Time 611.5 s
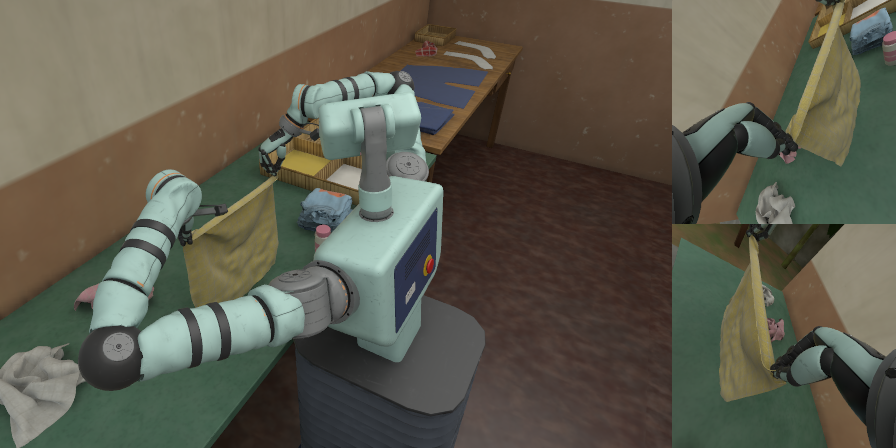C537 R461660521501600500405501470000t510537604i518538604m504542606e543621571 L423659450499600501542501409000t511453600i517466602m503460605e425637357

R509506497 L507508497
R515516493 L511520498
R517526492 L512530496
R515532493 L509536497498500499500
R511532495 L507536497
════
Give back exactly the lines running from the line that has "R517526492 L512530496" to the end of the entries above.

R517526492 L512530496
R515532493 L509536497498500499500
R511532495 L507536497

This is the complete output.